David Grosmann, entretien au Nouvel Observateur, novembre 2012
Pareille à rien[1], c’est ainsi qu’apparaîtra sans doute à beaucoup la poésie d’Hélène Sanguinetti, dans Et voici la chanson, ouvrage au titre a-priori trompeur si l’on attend par là quelque composition à la fois légère et facile, quelque jolie ritournelle simplement destinée à donner voix aux émotions les plus communes.

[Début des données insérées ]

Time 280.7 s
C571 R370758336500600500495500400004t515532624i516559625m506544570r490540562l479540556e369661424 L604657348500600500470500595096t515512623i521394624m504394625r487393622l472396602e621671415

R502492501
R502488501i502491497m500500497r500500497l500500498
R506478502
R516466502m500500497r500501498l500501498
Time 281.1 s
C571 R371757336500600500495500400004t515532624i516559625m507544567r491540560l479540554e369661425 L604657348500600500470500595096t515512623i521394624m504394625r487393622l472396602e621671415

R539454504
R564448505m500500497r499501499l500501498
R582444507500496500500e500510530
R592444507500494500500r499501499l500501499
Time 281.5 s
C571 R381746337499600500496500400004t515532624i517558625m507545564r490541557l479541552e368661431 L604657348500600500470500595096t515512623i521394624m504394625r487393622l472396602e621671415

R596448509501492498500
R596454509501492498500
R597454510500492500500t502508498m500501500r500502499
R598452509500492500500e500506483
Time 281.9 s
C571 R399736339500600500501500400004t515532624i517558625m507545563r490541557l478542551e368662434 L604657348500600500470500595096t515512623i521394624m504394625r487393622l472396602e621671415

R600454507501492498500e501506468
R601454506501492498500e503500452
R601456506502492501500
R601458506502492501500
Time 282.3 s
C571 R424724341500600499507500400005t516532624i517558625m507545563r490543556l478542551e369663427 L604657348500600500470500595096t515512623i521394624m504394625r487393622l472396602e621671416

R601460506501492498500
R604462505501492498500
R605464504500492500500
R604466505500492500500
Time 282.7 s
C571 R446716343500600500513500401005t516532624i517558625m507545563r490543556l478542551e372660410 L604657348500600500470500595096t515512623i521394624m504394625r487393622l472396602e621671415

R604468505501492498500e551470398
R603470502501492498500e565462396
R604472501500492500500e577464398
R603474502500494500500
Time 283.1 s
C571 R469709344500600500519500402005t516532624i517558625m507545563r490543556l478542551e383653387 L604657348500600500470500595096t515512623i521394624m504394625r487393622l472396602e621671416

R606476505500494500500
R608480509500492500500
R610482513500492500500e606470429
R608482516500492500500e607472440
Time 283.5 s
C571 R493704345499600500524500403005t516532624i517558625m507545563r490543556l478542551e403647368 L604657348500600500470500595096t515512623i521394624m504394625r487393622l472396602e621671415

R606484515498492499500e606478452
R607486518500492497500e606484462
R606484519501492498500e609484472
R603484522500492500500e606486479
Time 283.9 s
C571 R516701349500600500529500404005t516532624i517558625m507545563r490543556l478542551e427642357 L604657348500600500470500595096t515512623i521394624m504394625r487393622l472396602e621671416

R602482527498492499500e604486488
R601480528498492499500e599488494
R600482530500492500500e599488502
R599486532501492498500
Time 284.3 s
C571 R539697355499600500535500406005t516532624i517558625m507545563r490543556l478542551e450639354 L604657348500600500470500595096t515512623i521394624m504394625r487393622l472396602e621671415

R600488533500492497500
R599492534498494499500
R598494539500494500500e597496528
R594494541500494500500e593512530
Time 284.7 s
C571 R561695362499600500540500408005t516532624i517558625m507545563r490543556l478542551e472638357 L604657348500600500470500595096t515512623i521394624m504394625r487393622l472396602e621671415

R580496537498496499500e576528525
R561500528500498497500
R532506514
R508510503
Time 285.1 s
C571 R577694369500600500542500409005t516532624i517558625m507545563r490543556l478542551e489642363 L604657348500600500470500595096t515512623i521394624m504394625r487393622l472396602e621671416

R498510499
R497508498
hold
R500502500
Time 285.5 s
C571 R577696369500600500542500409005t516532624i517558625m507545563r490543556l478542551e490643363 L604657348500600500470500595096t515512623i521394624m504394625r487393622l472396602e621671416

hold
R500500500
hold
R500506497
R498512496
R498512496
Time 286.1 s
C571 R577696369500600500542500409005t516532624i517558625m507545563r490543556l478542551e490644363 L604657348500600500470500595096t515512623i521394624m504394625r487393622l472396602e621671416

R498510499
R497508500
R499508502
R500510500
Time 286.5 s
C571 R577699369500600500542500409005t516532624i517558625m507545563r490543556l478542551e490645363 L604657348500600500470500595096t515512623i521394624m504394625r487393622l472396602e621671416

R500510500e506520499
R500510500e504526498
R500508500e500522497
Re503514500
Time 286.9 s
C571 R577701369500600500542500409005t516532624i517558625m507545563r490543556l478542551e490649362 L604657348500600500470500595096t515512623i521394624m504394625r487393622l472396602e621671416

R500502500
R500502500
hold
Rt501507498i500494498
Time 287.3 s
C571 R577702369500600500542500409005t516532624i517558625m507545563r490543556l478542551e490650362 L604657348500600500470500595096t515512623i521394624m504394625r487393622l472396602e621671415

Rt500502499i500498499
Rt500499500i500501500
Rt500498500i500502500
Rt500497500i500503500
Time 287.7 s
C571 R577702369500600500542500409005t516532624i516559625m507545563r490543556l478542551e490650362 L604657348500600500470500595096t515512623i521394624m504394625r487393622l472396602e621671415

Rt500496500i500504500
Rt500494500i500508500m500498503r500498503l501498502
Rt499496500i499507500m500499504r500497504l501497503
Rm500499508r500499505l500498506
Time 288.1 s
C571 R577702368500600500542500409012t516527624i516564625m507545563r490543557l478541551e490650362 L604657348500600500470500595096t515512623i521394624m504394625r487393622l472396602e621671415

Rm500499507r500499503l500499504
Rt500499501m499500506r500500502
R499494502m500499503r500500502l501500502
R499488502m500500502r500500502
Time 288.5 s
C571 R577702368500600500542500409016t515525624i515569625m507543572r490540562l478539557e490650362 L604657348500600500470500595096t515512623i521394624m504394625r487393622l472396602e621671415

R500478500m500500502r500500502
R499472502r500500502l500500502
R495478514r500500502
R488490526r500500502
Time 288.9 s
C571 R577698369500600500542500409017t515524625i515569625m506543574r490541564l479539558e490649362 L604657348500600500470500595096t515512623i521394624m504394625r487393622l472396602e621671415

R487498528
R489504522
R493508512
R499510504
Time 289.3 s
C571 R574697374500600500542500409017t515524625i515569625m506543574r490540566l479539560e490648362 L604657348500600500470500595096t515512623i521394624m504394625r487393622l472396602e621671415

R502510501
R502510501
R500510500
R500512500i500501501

Loin des clichés dont a effectivement besoin la chanson pour trouver son public et devenir populaire, la poésie d’Hélène Sanguinetti nous propose la traversée d’une langue qui n’est plus celle arrêtée des échanges quotidiens, des pensées raisonnables, soucieuses essentiellement du principe de réalité, mais une langue multiple, kaléidoscopique, à la fois remuante et magique, toute entière portée vers l’inouï, l’ébloui, la fraicheur et le terrible d’un monde dont elle cherche en fait à éprouver par delà le bien et le mal, les figures opposées, la force première, qui serait la vie nue. Ou plus justement peut-être : le sentiment panique (au sens grec) de la vie.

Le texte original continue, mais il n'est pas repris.